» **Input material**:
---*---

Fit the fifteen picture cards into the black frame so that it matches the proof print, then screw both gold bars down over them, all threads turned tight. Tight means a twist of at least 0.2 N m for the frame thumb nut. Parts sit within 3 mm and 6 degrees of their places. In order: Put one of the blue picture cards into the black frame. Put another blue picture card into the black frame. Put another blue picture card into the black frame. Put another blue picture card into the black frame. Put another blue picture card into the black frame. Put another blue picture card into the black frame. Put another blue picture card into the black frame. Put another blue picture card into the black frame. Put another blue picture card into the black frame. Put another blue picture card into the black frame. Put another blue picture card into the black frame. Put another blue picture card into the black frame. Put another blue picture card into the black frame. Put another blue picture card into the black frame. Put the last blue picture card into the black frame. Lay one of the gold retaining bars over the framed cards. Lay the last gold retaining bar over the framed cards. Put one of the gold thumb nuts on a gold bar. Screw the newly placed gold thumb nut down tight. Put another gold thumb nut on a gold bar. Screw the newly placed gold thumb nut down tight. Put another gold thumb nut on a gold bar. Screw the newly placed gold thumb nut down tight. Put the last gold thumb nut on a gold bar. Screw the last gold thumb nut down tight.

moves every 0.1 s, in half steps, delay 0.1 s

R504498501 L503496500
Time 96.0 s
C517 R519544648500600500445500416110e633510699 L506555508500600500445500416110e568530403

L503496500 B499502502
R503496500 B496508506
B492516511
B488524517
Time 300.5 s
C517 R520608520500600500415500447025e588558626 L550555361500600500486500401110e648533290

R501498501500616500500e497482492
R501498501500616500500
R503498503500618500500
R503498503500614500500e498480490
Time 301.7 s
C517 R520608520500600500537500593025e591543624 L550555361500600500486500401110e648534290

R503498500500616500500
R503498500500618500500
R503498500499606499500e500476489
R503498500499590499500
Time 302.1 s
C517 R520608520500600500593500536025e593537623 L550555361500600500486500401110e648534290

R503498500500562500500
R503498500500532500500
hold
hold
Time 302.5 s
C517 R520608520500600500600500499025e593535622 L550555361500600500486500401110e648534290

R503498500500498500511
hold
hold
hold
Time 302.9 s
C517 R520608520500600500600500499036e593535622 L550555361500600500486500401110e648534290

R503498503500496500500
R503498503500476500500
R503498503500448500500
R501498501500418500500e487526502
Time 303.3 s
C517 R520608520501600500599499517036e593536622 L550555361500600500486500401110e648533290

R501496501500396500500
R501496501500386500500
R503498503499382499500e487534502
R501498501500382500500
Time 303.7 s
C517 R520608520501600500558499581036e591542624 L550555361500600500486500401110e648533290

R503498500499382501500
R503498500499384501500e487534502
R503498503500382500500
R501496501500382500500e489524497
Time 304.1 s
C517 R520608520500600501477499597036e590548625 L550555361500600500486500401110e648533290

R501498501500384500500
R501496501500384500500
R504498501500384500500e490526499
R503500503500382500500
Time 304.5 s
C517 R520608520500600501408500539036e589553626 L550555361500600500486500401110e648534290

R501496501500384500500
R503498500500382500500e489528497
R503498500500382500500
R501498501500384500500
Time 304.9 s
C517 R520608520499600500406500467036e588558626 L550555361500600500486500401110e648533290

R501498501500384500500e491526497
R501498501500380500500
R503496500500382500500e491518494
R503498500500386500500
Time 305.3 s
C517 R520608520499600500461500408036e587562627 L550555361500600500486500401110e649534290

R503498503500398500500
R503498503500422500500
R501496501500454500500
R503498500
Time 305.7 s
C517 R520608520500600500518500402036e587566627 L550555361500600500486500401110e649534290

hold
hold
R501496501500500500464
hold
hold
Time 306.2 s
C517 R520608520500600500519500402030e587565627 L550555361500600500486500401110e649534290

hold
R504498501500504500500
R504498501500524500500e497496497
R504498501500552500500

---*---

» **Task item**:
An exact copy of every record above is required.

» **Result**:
Fit the fifteen picture cards into the black frame so that it matches the proof print, then screw both gold bars down over them, all threads turned tight. Tight means a twist of at least 0.2 N m for the frame thumb nut. Parts sit within 3 mm and 6 degrees of their places. In order: Put one of the blue picture cards into the black frame. Put another blue picture card into the black frame. Put another blue picture card into the black frame. Put another blue picture card into the black frame. Put another blue picture card into the black frame. Put another blue picture card into the black frame. Put another blue picture card into the black frame. Put another blue picture card into the black frame. Put another blue picture card into the black frame. Put another blue picture card into the black frame. Put another blue picture card into the black frame. Put another blue picture card into the black frame. Put another blue picture card into the black frame. Put another blue picture card into the black frame. Put the last blue picture card into the black frame. Lay one of the gold retaining bars over the framed cards. Lay the last gold retaining bar over the framed cards. Put one of the gold thumb nuts on a gold bar. Screw the newly placed gold thumb nut down tight. Put another gold thumb nut on a gold bar. Screw the newly placed gold thumb nut down tight. Put another gold thumb nut on a gold bar. Screw the newly placed gold thumb nut down tight. Put the last gold thumb nut on a gold bar. Screw the last gold thumb nut down tight.

moves every 0.1 s, in half steps, delay 0.1 s

R504498501 L503496500
Time 96.0 s
C517 R519544648500600500445500416110e633510699 L506555508500600500445500416110e568530403

L503496500 B499502502
R503496500 B496508506
B492516511
B488524517
Time 300.5 s
C517 R520608520500600500415500447025e588558626 L550555361500600500486500401110e648533290

R501498501500616500500e497482492
R501498501500616500500
R503498503500618500500
R503498503500614500500e498480490
Time 301.7 s
C517 R520608520500600500537500593025e591543624 L550555361500600500486500401110e648534290

R503498500500616500500
R503498500500618500500
R503498500499606499500e500476489
R503498500499590499500
Time 302.1 s
C517 R520608520500600500593500536025e593537623 L550555361500600500486500401110e648534290

R503498500500562500500
R503498500500532500500
hold
hold
Time 302.5 s
C517 R520608520500600500600500499025e593535622 L550555361500600500486500401110e648534290

R503498500500498500511
hold
hold
hold
Time 302.9 s
C517 R520608520500600500600500499036e593535622 L550555361500600500486500401110e648534290

R503498503500496500500
R503498503500476500500
R503498503500448500500
R501498501500418500500e487526502
Time 303.3 s
C517 R520608520501600500599499517036e593536622 L550555361500600500486500401110e648533290

R501496501500396500500
R501496501500386500500
R503498503499382499500e487534502
R501498501500382500500
Time 303.7 s
C517 R520608520501600500558499581036e591542624 L550555361500600500486500401110e648533290

R503498500499382501500
R503498500499384501500e487534502
R503498503500382500500
R501496501500382500500e489524497
Time 304.1 s
C517 R520608520500600501477499597036e590548625 L550555361500600500486500401110e648533290

R501498501500384500500
R501496501500384500500
R504498501500384500500e490526499
R503500503500382500500
Time 304.5 s
C517 R520608520500600501408500539036e589553626 L550555361500600500486500401110e648534290

R501496501500384500500
R503498500500382500500e489528497
R503498500500382500500
R501498501500384500500
Time 304.9 s
C517 R520608520499600500406500467036e588558626 L550555361500600500486500401110e648533290

R501498501500384500500e491526497
R501498501500380500500
R503496500500382500500e491518494
R503498500500386500500
Time 305.3 s
C517 R520608520499600500461500408036e587562627 L550555361500600500486500401110e649534290

R503498503500398500500
R503498503500422500500
R501496501500454500500
R503498500
Time 305.7 s
C517 R520608520500600500518500402036e587566627 L550555361500600500486500401110e649534290

hold
hold
R501496501500500500464
hold
hold
Time 306.2 s
C517 R520608520500600500519500402030e587565627 L550555361500600500486500401110e649534290

hold
R504498501500504500500
R504498501500524500500e497496497
R504498501500552500500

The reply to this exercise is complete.